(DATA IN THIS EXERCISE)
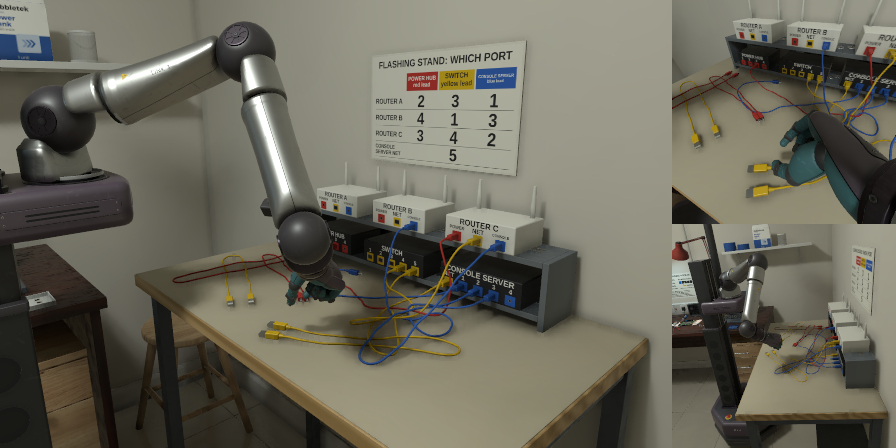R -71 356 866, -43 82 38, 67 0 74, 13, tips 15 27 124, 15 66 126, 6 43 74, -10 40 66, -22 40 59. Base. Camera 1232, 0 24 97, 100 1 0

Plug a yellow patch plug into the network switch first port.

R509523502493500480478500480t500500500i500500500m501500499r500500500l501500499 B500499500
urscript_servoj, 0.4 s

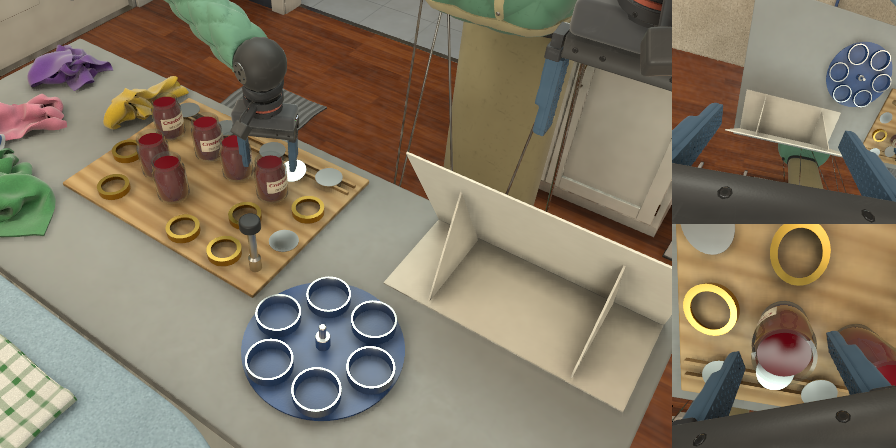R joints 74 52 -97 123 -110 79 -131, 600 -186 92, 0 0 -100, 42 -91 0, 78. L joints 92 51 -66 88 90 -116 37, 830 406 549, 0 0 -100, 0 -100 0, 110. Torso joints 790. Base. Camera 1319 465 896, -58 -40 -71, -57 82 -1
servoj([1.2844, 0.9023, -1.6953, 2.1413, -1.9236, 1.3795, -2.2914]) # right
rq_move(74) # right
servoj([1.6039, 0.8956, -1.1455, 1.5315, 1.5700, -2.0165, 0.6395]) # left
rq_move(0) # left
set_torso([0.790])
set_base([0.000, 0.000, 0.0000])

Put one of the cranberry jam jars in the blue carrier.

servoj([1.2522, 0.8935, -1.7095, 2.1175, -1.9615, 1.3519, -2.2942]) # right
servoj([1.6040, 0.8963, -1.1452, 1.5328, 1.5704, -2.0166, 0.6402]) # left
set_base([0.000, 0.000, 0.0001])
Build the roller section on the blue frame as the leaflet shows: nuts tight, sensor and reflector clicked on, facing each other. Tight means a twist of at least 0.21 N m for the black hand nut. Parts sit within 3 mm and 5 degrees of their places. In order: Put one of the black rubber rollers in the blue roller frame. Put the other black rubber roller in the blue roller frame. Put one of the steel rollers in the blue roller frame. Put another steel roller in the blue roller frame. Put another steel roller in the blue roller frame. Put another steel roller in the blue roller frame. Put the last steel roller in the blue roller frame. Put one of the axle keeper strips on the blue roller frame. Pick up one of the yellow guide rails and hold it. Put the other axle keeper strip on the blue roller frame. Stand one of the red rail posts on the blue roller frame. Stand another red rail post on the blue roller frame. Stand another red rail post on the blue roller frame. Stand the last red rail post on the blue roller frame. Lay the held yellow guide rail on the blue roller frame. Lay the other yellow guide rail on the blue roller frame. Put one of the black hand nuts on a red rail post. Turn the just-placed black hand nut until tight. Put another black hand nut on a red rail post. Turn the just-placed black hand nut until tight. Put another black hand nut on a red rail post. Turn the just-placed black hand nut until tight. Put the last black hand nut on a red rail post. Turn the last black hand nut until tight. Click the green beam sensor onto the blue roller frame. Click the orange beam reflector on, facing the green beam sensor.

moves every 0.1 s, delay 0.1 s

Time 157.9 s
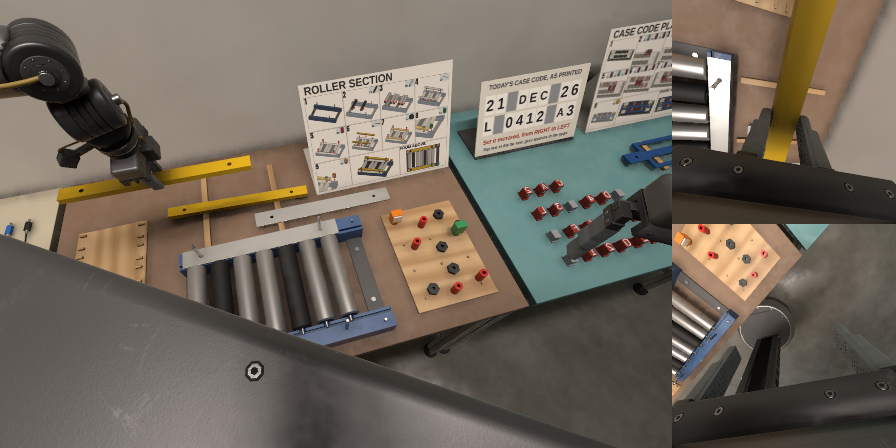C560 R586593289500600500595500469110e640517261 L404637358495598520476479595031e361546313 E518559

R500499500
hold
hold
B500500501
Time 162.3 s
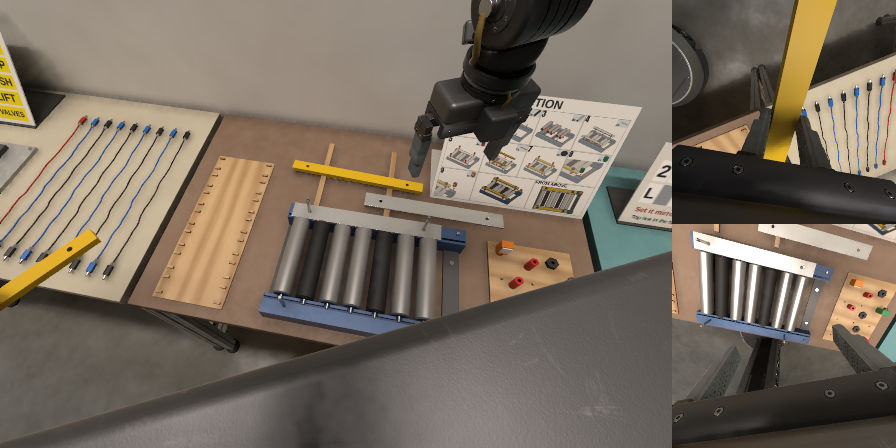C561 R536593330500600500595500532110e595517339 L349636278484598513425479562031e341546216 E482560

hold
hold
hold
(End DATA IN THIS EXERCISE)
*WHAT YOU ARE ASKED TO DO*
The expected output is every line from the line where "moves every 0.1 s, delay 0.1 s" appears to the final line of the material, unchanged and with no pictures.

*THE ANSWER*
moves every 0.1 s, delay 0.1 s

Time 157.9 s
C560 R586593289500600500595500469110e640517261 L404637358495598520476479595031e361546313 E518559

R500499500
hold
hold
B500500501
Time 162.3 s
C561 R536593330500600500595500532110e595517339 L349636278484598513425479562031e341546216 E482560

hold
hold
hold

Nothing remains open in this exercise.